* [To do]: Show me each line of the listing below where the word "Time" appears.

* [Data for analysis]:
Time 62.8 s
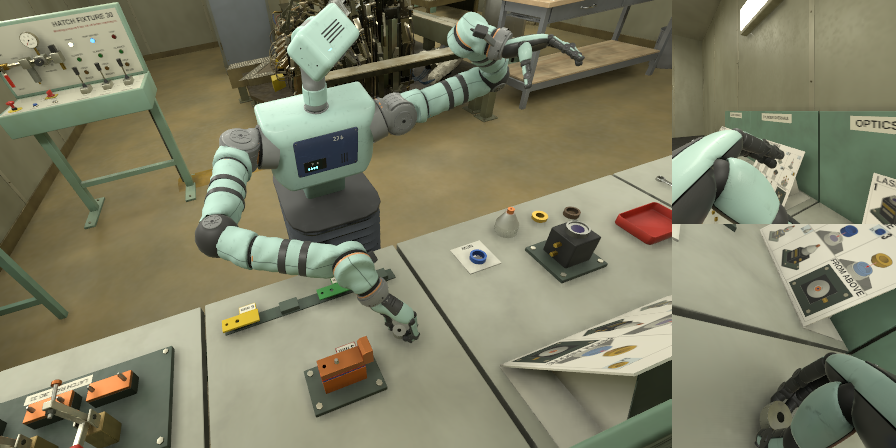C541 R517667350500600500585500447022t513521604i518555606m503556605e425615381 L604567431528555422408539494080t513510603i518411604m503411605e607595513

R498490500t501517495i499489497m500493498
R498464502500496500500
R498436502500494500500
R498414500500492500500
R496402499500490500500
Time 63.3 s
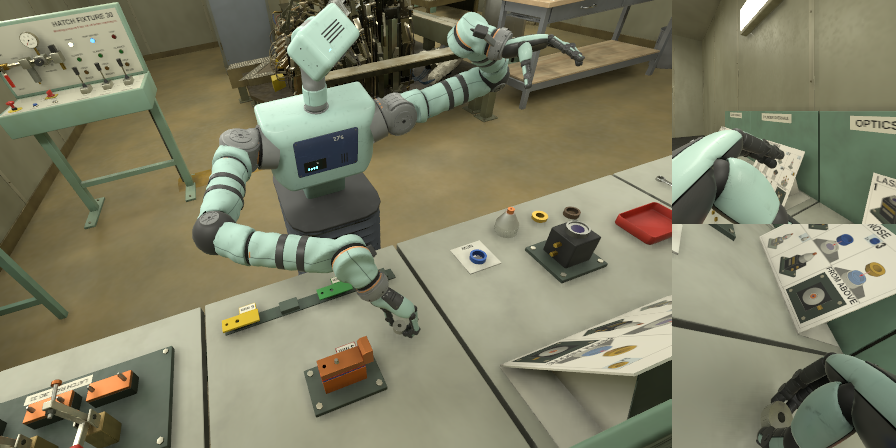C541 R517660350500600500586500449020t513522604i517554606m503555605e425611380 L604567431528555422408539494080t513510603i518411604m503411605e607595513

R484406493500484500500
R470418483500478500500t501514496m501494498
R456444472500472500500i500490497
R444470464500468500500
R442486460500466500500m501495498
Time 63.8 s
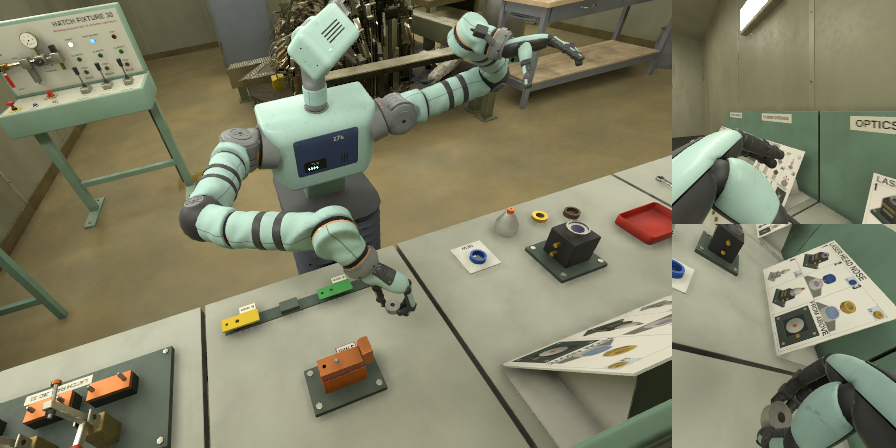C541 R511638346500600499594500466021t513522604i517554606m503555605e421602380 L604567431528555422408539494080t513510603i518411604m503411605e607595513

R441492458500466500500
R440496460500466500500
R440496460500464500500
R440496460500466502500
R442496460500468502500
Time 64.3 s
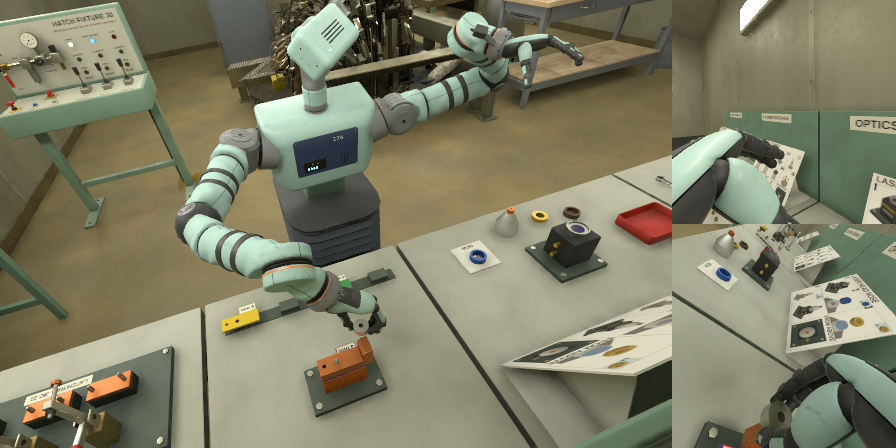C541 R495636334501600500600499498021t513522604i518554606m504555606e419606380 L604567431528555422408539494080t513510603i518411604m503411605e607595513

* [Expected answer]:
Time 62.8 s
Time 63.3 s
Time 63.8 s
Time 64.3 s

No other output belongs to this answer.